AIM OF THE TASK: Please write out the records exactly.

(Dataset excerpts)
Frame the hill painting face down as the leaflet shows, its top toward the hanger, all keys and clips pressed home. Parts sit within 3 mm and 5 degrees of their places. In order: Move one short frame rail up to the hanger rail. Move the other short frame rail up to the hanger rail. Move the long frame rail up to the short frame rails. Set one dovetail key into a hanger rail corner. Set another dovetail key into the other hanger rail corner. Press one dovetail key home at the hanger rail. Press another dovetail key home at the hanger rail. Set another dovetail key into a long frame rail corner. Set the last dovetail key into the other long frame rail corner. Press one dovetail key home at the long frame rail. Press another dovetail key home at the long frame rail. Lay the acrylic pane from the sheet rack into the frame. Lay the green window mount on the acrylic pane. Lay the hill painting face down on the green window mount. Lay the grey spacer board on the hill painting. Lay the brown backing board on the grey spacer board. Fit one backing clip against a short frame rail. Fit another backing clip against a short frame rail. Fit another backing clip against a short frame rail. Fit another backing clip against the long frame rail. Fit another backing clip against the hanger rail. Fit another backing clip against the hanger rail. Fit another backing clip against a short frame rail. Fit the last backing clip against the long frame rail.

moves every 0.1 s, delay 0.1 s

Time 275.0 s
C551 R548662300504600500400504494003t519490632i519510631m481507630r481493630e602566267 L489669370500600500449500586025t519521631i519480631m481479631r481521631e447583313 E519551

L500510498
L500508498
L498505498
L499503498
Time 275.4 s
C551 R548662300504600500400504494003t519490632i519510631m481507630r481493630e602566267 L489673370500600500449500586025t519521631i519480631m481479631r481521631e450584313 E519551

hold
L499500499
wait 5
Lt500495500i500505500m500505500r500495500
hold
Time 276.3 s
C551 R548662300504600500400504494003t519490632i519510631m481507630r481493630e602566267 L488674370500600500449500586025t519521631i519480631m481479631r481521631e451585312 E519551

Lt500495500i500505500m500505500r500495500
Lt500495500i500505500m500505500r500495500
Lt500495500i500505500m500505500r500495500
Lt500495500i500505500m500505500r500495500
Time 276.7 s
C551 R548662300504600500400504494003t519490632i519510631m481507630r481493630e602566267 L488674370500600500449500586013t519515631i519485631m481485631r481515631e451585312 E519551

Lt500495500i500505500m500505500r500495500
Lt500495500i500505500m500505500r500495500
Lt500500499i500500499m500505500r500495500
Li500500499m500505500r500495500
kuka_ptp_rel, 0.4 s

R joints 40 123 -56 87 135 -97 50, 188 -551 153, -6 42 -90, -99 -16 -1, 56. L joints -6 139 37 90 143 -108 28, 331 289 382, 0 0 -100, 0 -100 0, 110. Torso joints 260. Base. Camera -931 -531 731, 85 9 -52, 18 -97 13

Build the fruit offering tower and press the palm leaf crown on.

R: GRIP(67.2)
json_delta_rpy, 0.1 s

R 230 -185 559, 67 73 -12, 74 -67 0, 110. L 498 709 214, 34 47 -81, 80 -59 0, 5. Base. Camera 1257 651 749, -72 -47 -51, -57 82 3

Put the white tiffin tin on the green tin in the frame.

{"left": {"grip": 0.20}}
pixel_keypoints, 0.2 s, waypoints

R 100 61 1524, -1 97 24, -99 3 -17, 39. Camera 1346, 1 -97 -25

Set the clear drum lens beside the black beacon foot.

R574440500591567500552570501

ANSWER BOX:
Frame the hill painting face down as the leaflet shows, its top toward the hanger, all keys and clips pressed home. Parts sit within 3 mm and 5 degrees of their places. In order: Move one short frame rail up to the hanger rail. Move the other short frame rail up to the hanger rail. Move the long frame rail up to the short frame rails. Set one dovetail key into a hanger rail corner. Set another dovetail key into the other hanger rail corner. Press one dovetail key home at the hanger rail. Press another dovetail key home at the hanger rail. Set another dovetail key into a long frame rail corner. Set the last dovetail key into the other long frame rail corner. Press one dovetail key home at the long frame rail. Press another dovetail key home at the long frame rail. Lay the acrylic pane from the sheet rack into the frame. Lay the green window mount on the acrylic pane. Lay the hill painting face down on the green window mount. Lay the grey spacer board on the hill painting. Lay the brown backing board on the grey spacer board. Fit one backing clip against a short frame rail. Fit another backing clip against a short frame rail. Fit another backing clip against a short frame rail. Fit another backing clip against the long frame rail. Fit another backing clip against the hanger rail. Fit another backing clip against the hanger rail. Fit another backing clip against a short frame rail. Fit the last backing clip against the long frame rail.

moves every 0.1 s, delay 0.1 s

Time 275.0 s
C551 R548662300504600500400504494003t519490632i519510631m481507630r481493630e602566267 L489669370500600500449500586025t519521631i519480631m481479631r481521631e447583313 E519551

L500510498
L500508498
L498505498
L499503498
Time 275.4 s
C551 R548662300504600500400504494003t519490632i519510631m481507630r481493630e602566267 L489673370500600500449500586025t519521631i519480631m481479631r481521631e450584313 E519551

hold
L499500499
wait 5
Lt500495500i500505500m500505500r500495500
hold
Time 276.3 s
C551 R548662300504600500400504494003t519490632i519510631m481507630r481493630e602566267 L488674370500600500449500586025t519521631i519480631m481479631r481521631e451585312 E519551

Lt500495500i500505500m500505500r500495500
Lt500495500i500505500m500505500r500495500
Lt500495500i500505500m500505500r500495500
Lt500495500i500505500m500505500r500495500
Time 276.7 s
C551 R548662300504600500400504494003t519490632i519510631m481507630r481493630e602566267 L488674370500600500449500586013t519515631i519485631m481485631r481515631e451585312 E519551

Lt500495500i500505500m500505500r500495500
Lt500495500i500505500m500505500r500495500
Lt500500499i500500499m500505500r500495500
Li500500499m500505500r500495500
kuka_ptp_rel, 0.4 s

R joints 40 123 -56 87 135 -97 50, 188 -551 153, -6 42 -90, -99 -16 -1, 56. L joints -6 139 37 90 143 -108 28, 331 289 382, 0 0 -100, 0 -100 0, 110. Torso joints 260. Base. Camera -931 -531 731, 85 9 -52, 18 -97 13

Build the fruit offering tower and press the palm leaf crown on.

R: GRIP(67.2)
json_delta_rpy, 0.1 s

R 230 -185 559, 67 73 -12, 74 -67 0, 110. L 498 709 214, 34 47 -81, 80 -59 0, 5. Base. Camera 1257 651 749, -72 -47 -51, -57 82 3

Put the white tiffin tin on the green tin in the frame.

{"left": {"grip": 0.20}}
pixel_keypoints, 0.2 s, waypoints

R 100 61 1524, -1 97 24, -99 3 -17, 39. Camera 1346, 1 -97 -25

Set the clear drum lens beside the black beacon foot.

R574440500591567500552570501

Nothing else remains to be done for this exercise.